Interestingly, Gibson's latest book - Pattern Recognition - is set in the present. It's very good.

http://www.amazon.com/Pattern-Recognition-William-Gibson/dp/...

It's not the same dystopian future he envisioned in the 1990s. But his keen eye draws out the darker sides.


He's written two books since then, Spook Country and Zero History which are also set in the present. I haven't read them but supposedly they constitute a sort of informal trilogy.

I agree that Pattern Recognition is very good. Although I will always have a soft spot for Neuromancer and his related books and stories.


Read those other two - they're as good, if not a little bit better. Nothing stunningly different.

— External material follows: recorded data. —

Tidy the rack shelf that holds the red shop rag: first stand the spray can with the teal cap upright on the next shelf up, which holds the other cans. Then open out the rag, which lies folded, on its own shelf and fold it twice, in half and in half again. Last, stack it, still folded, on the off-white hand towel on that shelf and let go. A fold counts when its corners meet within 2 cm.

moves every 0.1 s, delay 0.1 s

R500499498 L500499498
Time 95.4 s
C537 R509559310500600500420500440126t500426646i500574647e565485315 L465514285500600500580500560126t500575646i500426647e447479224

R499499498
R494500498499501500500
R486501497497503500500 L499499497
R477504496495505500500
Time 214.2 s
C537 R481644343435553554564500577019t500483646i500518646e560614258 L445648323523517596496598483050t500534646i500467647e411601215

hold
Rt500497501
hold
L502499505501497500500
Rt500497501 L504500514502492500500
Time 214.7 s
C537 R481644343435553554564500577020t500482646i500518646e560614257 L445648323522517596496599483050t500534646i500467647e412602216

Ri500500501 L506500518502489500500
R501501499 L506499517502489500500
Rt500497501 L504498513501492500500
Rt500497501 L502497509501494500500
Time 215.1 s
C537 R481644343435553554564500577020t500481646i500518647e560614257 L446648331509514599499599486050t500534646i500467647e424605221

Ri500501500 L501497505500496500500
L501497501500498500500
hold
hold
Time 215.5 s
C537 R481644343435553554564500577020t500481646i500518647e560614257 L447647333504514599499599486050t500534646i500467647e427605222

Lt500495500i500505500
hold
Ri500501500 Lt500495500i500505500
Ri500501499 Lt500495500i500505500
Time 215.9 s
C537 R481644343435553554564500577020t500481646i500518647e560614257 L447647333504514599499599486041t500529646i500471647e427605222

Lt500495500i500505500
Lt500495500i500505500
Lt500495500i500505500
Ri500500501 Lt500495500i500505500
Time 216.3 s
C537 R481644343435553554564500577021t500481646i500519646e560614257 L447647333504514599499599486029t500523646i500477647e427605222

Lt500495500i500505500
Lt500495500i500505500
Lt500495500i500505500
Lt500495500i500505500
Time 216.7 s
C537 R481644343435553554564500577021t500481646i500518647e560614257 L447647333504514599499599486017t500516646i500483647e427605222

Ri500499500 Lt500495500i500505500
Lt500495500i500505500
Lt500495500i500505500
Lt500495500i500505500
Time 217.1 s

As a long-time neuromancer and Gibson fan, I can say his writing has changed and approached the modern day just as it should. Neuromancer made sense at the time it was published - the net wasn't around, it was a far out concept - lots of room for imagination. If it were only released today, it would just seem like really bad sci-fi because the net exists, now, and it's not quite what Gibson wrote about.

I'd the pattern recognition/spook/zero set are not so much current day as very near-future. They're entirely plausible with current technology, with a few inventions along the way that don't currently exist, but probably could. PLus they're a good read.


I think WG has always said that writing sci fi for him and many SF authors was always really about the present. And if you read Neuromancer again, it really does bear out.